News Release

Doctors must step up to the challenge of climate change

Why should doctors be interested in climate change?

Peer-Reviewed Publication

BMJ

Doctors must lead by example on climate change, according to experts in this week's BMJ.

Health professionals were powerful catalysts in changing society's view of smoking from a normal lifestyle choice to that of a harmful addiction, and they must do the same for climate change, writes Professor Mike Gill from the University of Surrey.

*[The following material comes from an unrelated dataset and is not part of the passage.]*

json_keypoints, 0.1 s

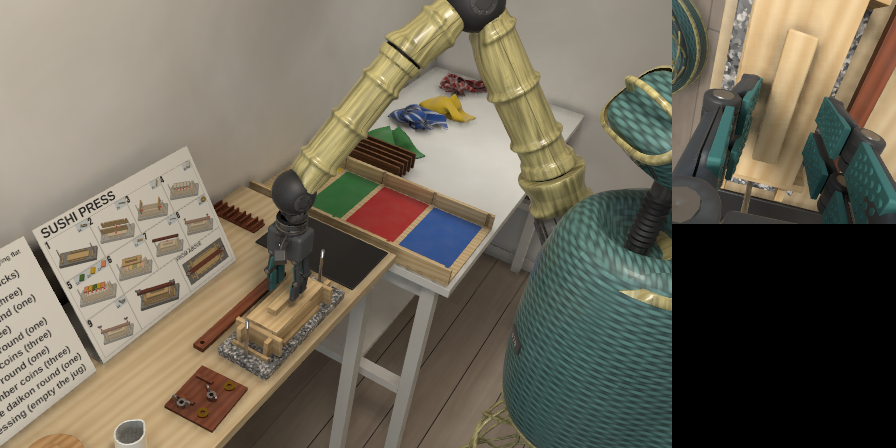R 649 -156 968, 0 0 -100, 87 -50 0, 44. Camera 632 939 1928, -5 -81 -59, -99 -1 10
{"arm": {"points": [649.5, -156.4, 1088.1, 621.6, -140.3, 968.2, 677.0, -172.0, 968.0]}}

The NHS is the largest public sector contributor to climate change in the UK, responsible for generating over 18 million tonnes of carbon dioxide every year, about 3% of the UK total.

Despite the NHS recently committing to reducing carbon emissions by at least 60% by 2050, it is not enough, argues Gill, immediate and profound changes in behaviour are needed to avoid irreversible climate change.

He believes that a comparable health emergency occurred in the UK in the 1980s with the HIV epidemic. This, he points out, prompted significant action at all levels, including government awareness campaigns, national surveillance of the effects of behaviour, significant funding, and "the acceptance that this was a problem that demanded attention from health professionals".

A similar collective response on climate change is vital, says Gill, this must begin with health professionals showing patients and governments how serious they are about the challenge of climate change.

In a second personal view, Jenny Griffiths and colleagues from the Climate and Health Council and the Health and Sustainability Network, propose ten practical and inexpensive actions for doctors that could, they say, collectively reduce carbon emissions by up to 5 million tonnes a year—the equivalent to the annual carbon emissions of half a million people in the UK.

They suggest for example, advising patients on lower-carbon diets and walking and cycling instead of car travel; health professionals holding meetings by teleconference, videoconference or web-casting and attending fewer international conferences; doctors advocating locally, especially in primary care, to maximise home insulation and uptake of relevant grants; campaigning on an international level for stabilising the population by promoting literacy and female access to birth control; and putting climate change on the agenda of all meetings.

Doctors are still the professionals that the public trust the most and they must use this influence to change people's behaviour to benefit patients' health and reduce carbon emissions, they conclude.